While American media pay only periodic attention to H5N1’s scary potential, it's the kind of threat that keeps Hong Kong authorities awake at night. SARS was their wake-up call, and no one wants to be caught cat-napping when a pandemic strikes – as experts believe it eventually will.
Today, Monday (Sunday in Philly), we journos got to see two big changes wrought by SARS.
The first change was the creation, in a mere two years, of the $125 million Centre for Health Protection -- Hong Kong’s version of the U.S. Centers for Disease Control and Prevention. Not coincidentally, Dr. Thomas Tsang, the new controller of CHP, worked for several years at the CDC.
One component of CHP is an “emergency response centre” that looks only slightly less high-tech than a NASA mission control room. But instead of monitoring a space shuttle, uniformed workers track reports of illness outbreaks in Hong Kong’s healthcare system. Twice a day, the information is sifted and synthesized into a “sitrep” – a situation report.
Most of this data is numbingly mundane, so to keep an edge, the emergency center runs drills, like last month’s “Exercise Cypress.” This involved the pretend landing of a plane carrying two people infected with H5N1 bird flu. They were hypothetically admitted to Princess Margaret Hospital, where they set off a Level 3 response and were put in the new isolation wing to avoid infecting anyone else. Officials in the patients’ imaginary country were immediately notified, as was the Hong Kong airport, the World Health Organization, etc.

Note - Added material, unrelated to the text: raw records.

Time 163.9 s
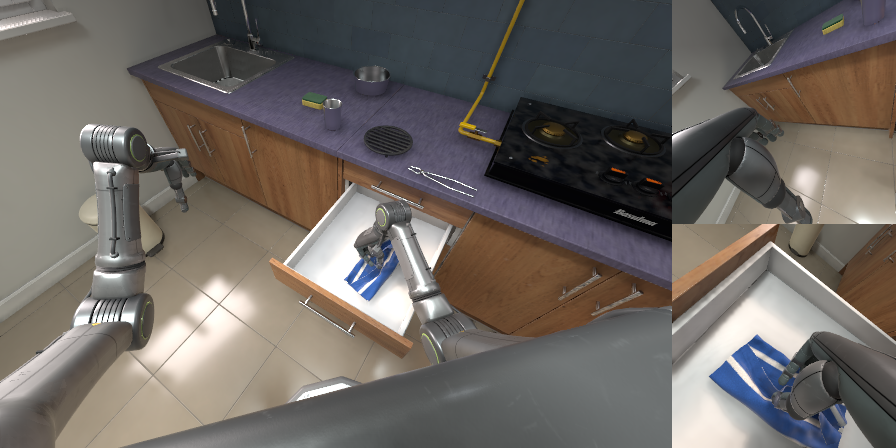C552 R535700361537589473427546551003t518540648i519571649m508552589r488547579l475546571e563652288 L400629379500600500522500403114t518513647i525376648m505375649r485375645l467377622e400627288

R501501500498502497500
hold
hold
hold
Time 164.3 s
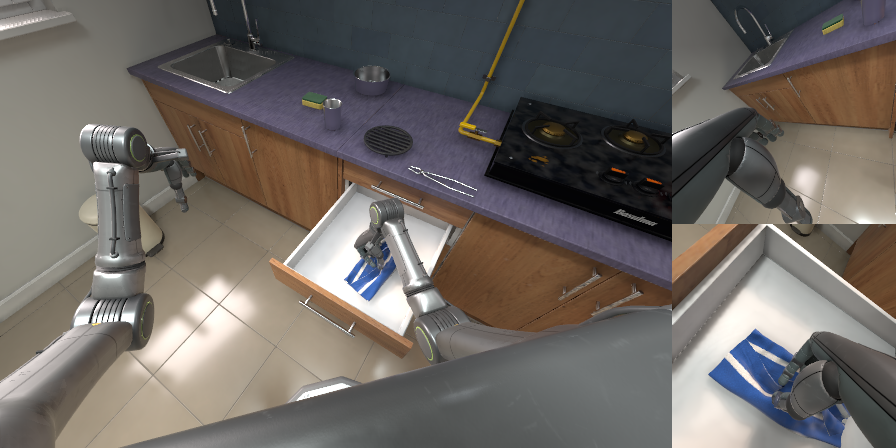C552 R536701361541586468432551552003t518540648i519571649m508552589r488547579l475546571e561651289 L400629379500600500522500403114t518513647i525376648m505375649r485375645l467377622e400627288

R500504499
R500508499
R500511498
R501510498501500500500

The isolation wing is the other big post-SARS change. It is part of a gleaming, state-of-the-art Infectious Disease Centre (there’s that annoying British spelling again) at Princess Margaret Hospital, where SARS demonstrated the strengths – and weaknesses – of Hong Kong’s infection control system. The hospital was overwhelmed by 585 real SARS patients and twice that many suspected cases. Ten percent of the hospital’s staff contracted SAR$, including the head of the intensive care unit; fortunately, these selfless workers survived, unlike 10 percent of the other SARS patients.
Four hospital officials gave us a tour of the new, barely-used facility, with its 8 floors of negative air pressure wards, airtight doors and windows, and bio-safety lab. Each of the 108 isolations rooms is separated from the corridor by a special anteroom about the size of a walk-in closet. The anteroom doors are programmed to open and close sequentially by sensing the presence of, say, a nurse – thus eliminating germy door knobs and preventing contaminated air droplets from escaping into the hallway. Unfortunately, this safety feature was problematic with our group of 15.

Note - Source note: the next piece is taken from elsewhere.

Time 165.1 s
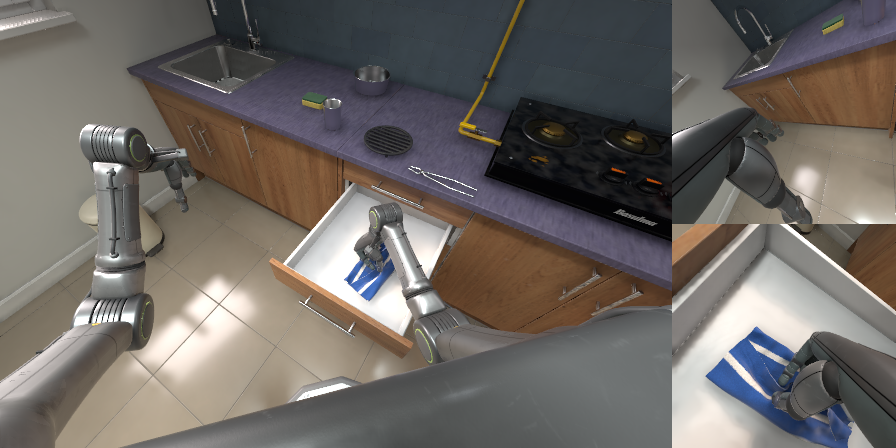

“Move closer. More. More,” directed senior hospital administrator Olivia Ma, trying to get us all sufficiently crowded together in the anteroom so one door could close and the other one open.
Editor’s note: The program Marie is traveling with is sponsored by the Honolulu-based East-West Center, founded by Congress in 1960 to promote research and education about issues of common concern to the U.S. and the Asia Pacific region. Nine other health journalists from the U.S. and Asia are participating in the health journalism program. Their first stop was Hong Kong.